Kürzlich war ich bei meinem dicken Kumpel Wulf in Freiburg zu Besuch,
wo wir natürlich einer unserer gemeinsamen Lieblinxbeschäftigungen
nachgegangen sind - dem Durchwühlen von Vinyl-Grabbelkisten. Dabei
fand ich auch diese Scheibe, die garnicht so schlecht ist. Aber meinem
Frieden mit Hawkwind habe ich ja bereits vor einiger Zeit wieder gemacht.
(01.06.2011)
|
| Mickey Jupp: "Juppanese"
(Stiff, Okt. 1978) |
| Ein
Meisterwerk des Pubrocks - und trotzdem ein kommerzieller Misserfolg.
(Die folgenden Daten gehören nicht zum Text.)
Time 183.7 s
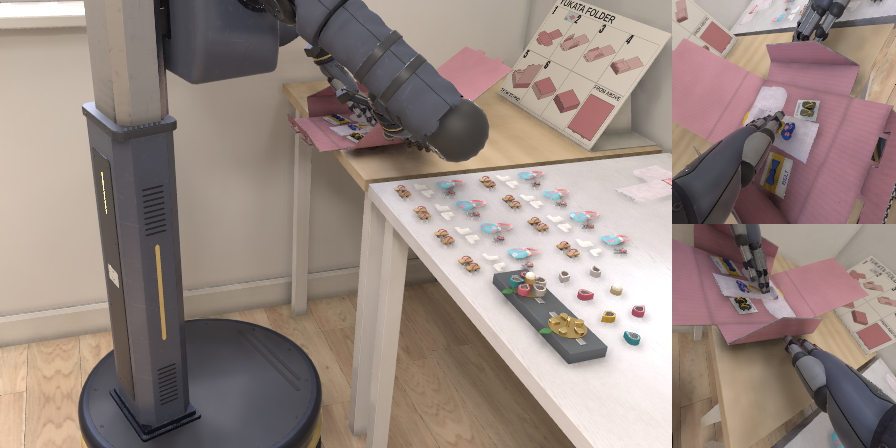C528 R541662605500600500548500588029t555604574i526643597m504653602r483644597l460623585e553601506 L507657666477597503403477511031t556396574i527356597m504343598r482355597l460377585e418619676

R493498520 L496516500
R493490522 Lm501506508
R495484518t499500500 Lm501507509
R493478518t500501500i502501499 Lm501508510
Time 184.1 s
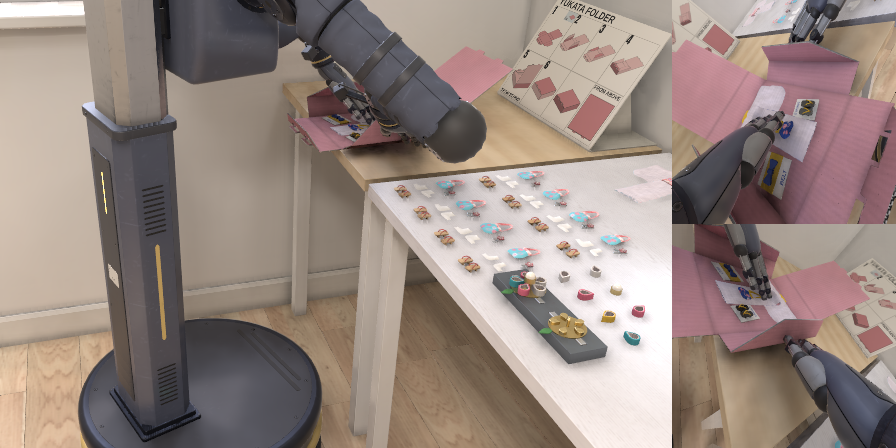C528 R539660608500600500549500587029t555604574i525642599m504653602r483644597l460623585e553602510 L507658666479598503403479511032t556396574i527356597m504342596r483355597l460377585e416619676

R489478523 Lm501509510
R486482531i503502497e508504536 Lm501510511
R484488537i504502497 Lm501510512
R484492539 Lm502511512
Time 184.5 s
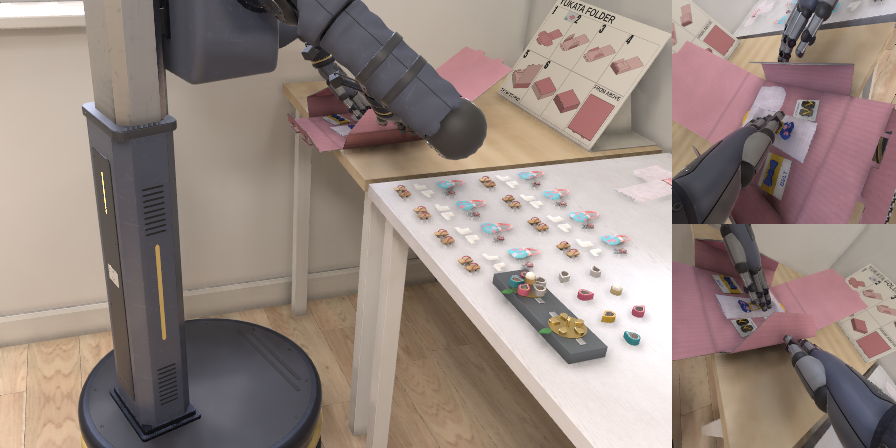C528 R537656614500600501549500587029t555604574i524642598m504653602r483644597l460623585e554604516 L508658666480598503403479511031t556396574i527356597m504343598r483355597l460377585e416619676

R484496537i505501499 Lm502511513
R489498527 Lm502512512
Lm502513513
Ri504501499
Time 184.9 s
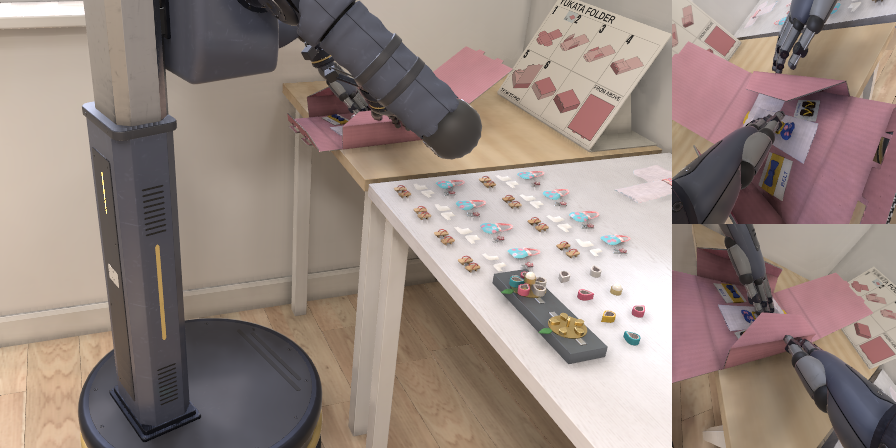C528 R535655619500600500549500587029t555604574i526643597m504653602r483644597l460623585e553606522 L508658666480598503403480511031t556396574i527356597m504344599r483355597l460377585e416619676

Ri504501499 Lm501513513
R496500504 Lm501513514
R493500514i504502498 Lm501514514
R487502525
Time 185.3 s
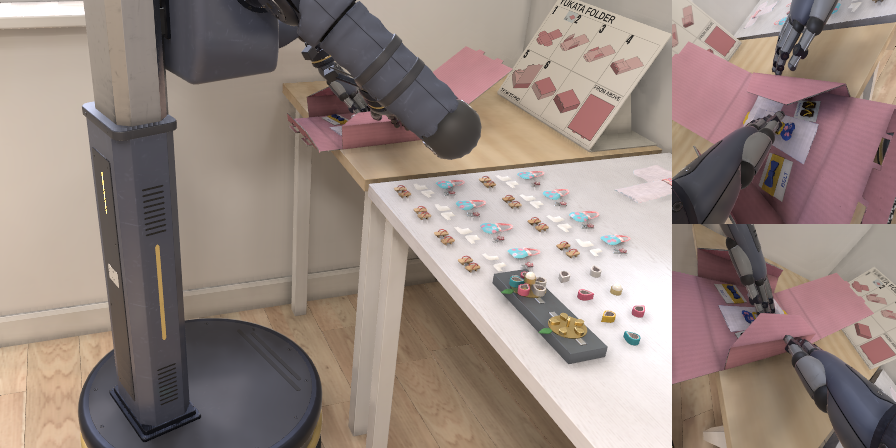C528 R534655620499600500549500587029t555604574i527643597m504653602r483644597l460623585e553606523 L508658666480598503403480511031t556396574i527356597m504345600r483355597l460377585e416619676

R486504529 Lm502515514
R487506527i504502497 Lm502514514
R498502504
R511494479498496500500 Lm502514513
Seite 1 wurde von Nick Lowe produziert und
mit der kompletten Rockpile-Gang
eingespielt (Lowe, Dave Edmunds, Billy Bremner, Terry Williams), Seite
2 ist unter der Aufsicht von Gary Brooker
(Procol Harum) mit Gitarrist Chris Spedding entstanden. |
| Richard & Linda Thompson:
"First Light" (Chrysalis, Nov. 1978) |
| Eine
weitere feine Platte des englischen Folkrock-Ehepaars nach dreijähriger
Pause inkl. Labelwechsel. Auch die Begleitmusiker hatten größtenteils
gewechselt. Neben dem verbliebenen alten Fairport-Kollegen Simon Nicol
spielten drei Amerikaner: Jazzkeyboarder Neil Larsen und die Studiocracks
Andy Newmark (dr) und Willie Weeks (bg). |
| Ian Matthews: "Stealin´
Home" (Ariola/Rockburgh, Dez. 1978) |
| In
den ausgehenden 70ern und frühen 80ern klang auch der ehemalige Folkie
Ian Matthews sehr rockig. Nach zwei erfolglosen Platten in den USA bei
CBS war er zurück in England und nahm dort diese schöne Platte
mit Bryn Haworth (g), Phil Palmer
(g), Rick Kemp (bg) und Jim Russell (dr) auf. Wie immer
hat Matthews ein glückliches Händchen bei Coverversionen, u.
a. "Gimme An Inch Girl" von Robert Palmer und "Man
In The Station" von John Martyn. |
| Duncan Browne: "Wild Places"
(Logo, 1978) |
| Mitten
im Punkrock kam diese edle Popscheibe heraus! Den Titelsong kennt vielleicht
der eine oder andere von euch, ohne aber den Autor zu kennen. Auch mir
fiel der Name Duncan Browne nur über Umwege durch eine Coverversion
von Ian Matthews (auf dem Album "Shook" von 1984) zum
ersten Mal auf. Dann fand ich diese Platte (na wo wohl?) in der Grabbelkiste,
wollte sie wegen des hässlichen Covers aber zuerst nicht kaufen.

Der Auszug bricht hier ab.